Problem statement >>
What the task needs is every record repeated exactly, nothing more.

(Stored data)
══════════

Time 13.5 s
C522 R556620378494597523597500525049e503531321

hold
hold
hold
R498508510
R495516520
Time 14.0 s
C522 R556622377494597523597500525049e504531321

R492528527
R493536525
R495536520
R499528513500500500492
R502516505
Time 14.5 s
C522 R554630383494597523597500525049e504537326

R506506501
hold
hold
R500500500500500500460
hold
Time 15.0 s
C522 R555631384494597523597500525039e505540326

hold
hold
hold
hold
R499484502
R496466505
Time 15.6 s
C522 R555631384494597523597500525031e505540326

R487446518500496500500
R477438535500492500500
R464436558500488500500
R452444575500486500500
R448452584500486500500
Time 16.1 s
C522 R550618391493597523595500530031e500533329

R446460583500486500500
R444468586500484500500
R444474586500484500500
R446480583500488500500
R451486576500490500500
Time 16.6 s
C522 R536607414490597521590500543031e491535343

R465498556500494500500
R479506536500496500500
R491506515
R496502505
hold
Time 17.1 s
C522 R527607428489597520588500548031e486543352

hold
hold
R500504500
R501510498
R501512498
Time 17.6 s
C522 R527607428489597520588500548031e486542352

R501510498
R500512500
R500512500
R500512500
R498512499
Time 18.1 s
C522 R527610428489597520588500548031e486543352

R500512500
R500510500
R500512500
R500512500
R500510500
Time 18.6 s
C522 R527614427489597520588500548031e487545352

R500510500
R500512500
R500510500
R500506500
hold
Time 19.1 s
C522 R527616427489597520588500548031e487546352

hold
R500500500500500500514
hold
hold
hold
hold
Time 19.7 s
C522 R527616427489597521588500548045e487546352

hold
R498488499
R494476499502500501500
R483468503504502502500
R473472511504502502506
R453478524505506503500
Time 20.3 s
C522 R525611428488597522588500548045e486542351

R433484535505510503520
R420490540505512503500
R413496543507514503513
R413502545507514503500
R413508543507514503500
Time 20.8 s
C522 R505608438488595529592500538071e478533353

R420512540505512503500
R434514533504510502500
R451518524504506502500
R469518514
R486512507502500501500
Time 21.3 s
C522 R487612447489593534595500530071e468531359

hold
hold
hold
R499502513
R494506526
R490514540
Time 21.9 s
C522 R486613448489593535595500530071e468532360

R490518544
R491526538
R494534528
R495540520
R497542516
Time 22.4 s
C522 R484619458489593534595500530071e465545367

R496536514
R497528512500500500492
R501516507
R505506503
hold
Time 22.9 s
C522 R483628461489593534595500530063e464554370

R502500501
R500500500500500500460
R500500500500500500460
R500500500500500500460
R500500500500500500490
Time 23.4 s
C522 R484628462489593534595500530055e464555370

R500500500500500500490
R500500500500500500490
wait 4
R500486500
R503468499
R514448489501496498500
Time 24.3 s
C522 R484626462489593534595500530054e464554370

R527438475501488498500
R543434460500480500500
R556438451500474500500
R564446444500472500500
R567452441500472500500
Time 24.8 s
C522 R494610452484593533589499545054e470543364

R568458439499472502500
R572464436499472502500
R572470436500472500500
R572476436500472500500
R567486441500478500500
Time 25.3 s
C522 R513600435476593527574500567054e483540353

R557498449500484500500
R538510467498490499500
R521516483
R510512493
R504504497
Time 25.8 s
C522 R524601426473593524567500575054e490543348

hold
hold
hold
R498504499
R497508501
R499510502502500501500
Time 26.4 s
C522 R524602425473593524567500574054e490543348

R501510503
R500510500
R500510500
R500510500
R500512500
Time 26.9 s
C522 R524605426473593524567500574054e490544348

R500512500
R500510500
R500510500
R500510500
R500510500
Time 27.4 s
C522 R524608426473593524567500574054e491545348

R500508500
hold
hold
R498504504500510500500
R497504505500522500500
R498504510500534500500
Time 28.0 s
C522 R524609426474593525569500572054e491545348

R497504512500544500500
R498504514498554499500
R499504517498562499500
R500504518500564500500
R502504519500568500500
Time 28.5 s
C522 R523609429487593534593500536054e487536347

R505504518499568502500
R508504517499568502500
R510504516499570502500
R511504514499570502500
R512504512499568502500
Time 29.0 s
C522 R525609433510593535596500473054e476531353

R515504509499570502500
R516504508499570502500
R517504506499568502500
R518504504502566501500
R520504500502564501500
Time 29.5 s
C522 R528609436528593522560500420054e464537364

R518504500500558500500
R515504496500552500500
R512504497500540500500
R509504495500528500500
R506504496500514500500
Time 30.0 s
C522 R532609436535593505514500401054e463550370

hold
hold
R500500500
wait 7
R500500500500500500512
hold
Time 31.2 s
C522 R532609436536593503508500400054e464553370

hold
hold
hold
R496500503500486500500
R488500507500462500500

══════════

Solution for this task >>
Time 13.5 s
C522 R556620378494597523597500525049e503531321

hold
hold
hold
R498508510
R495516520
Time 14.0 s
C522 R556622377494597523597500525049e504531321

R492528527
R493536525
R495536520
R499528513500500500492
R502516505
Time 14.5 s
C522 R554630383494597523597500525049e504537326

R506506501
hold
hold
R500500500500500500460
hold
Time 15.0 s
C522 R555631384494597523597500525039e505540326

hold
hold
hold
hold
R499484502
R496466505
Time 15.6 s
C522 R555631384494597523597500525031e505540326

R487446518500496500500
R477438535500492500500
R464436558500488500500
R452444575500486500500
R448452584500486500500
Time 16.1 s
C522 R550618391493597523595500530031e500533329

R446460583500486500500
R444468586500484500500
R444474586500484500500
R446480583500488500500
R451486576500490500500
Time 16.6 s
C522 R536607414490597521590500543031e491535343

R465498556500494500500
R479506536500496500500
R491506515
R496502505
hold
Time 17.1 s
C522 R527607428489597520588500548031e486543352

hold
hold
R500504500
R501510498
R501512498
Time 17.6 s
C522 R527607428489597520588500548031e486542352

R501510498
R500512500
R500512500
R500512500
R498512499
Time 18.1 s
C522 R527610428489597520588500548031e486543352

R500512500
R500510500
R500512500
R500512500
R500510500
Time 18.6 s
C522 R527614427489597520588500548031e487545352

R500510500
R500512500
R500510500
R500506500
hold
Time 19.1 s
C522 R527616427489597520588500548031e487546352

hold
R500500500500500500514
hold
hold
hold
hold
Time 19.7 s
C522 R527616427489597521588500548045e487546352

hold
R498488499
R494476499502500501500
R483468503504502502500
R473472511504502502506
R453478524505506503500
Time 20.3 s
C522 R525611428488597522588500548045e486542351

R433484535505510503520
R420490540505512503500
R413496543507514503513
R413502545507514503500
R413508543507514503500
Time 20.8 s
C522 R505608438488595529592500538071e478533353

R420512540505512503500
R434514533504510502500
R451518524504506502500
R469518514
R486512507502500501500
Time 21.3 s
C522 R487612447489593534595500530071e468531359

hold
hold
hold
R499502513
R494506526
R490514540
Time 21.9 s
C522 R486613448489593535595500530071e468532360

R490518544
R491526538
R494534528
R495540520
R497542516
Time 22.4 s
C522 R484619458489593534595500530071e465545367

R496536514
R497528512500500500492
R501516507
R505506503
hold
Time 22.9 s
C522 R483628461489593534595500530063e464554370

R502500501
R500500500500500500460
R500500500500500500460
R500500500500500500460
R500500500500500500490
Time 23.4 s
C522 R484628462489593534595500530055e464555370

R500500500500500500490
R500500500500500500490
wait 4
R500486500
R503468499
R514448489501496498500
Time 24.3 s
C522 R484626462489593534595500530054e464554370

R527438475501488498500
R543434460500480500500
R556438451500474500500
R564446444500472500500
R567452441500472500500
Time 24.8 s
C522 R494610452484593533589499545054e470543364

R568458439499472502500
R572464436499472502500
R572470436500472500500
R572476436500472500500
R567486441500478500500
Time 25.3 s
C522 R513600435476593527574500567054e483540353

R557498449500484500500
R538510467498490499500
R521516483
R510512493
R504504497
Time 25.8 s
C522 R524601426473593524567500575054e490543348

hold
hold
hold
R498504499
R497508501
R499510502502500501500
Time 26.4 s
C522 R524602425473593524567500574054e490543348

R501510503
R500510500
R500510500
R500510500
R500512500
Time 26.9 s
C522 R524605426473593524567500574054e490544348

R500512500
R500510500
R500510500
R500510500
R500510500
Time 27.4 s
C522 R524608426473593524567500574054e491545348

R500508500
hold
hold
R498504504500510500500
R497504505500522500500
R498504510500534500500
Time 28.0 s
C522 R524609426474593525569500572054e491545348

R497504512500544500500
R498504514498554499500
R499504517498562499500
R500504518500564500500
R502504519500568500500
Time 28.5 s
C522 R523609429487593534593500536054e487536347

R505504518499568502500
R508504517499568502500
R510504516499570502500
R511504514499570502500
R512504512499568502500
Time 29.0 s
C522 R525609433510593535596500473054e476531353

R515504509499570502500
R516504508499570502500
R517504506499568502500
R518504504502566501500
R520504500502564501500
Time 29.5 s
C522 R528609436528593522560500420054e464537364

R518504500500558500500
R515504496500552500500
R512504497500540500500
R509504495500528500500
R506504496500514500500
Time 30.0 s
C522 R532609436535593505514500401054e463550370

hold
hold
R500500500
wait 7
R500500500500500500512
hold
Time 31.2 s
C522 R532609436536593503508500400054e464553370

hold
hold
hold
R496500503500486500500
R488500507500462500500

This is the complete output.